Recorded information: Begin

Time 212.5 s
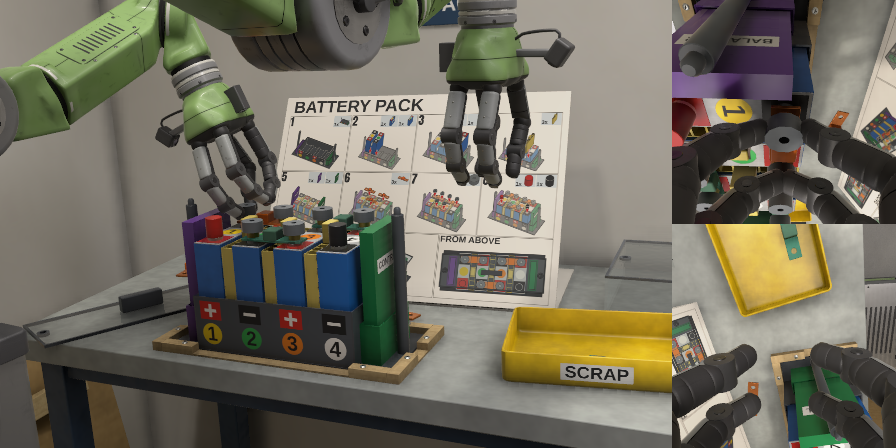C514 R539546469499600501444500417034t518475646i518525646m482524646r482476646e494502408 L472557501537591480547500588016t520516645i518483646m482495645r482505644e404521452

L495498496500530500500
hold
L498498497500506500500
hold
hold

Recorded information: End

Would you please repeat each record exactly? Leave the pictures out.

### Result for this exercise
Time 212.5 s
C514 R539546469499600501444500417034t518475646i518525646m482524646r482476646e494502408 L472557501537591480547500588016t520516645i518483646m482495645r482505644e404521452

L495498496500530500500
hold
L498498497500506500500
hold
hold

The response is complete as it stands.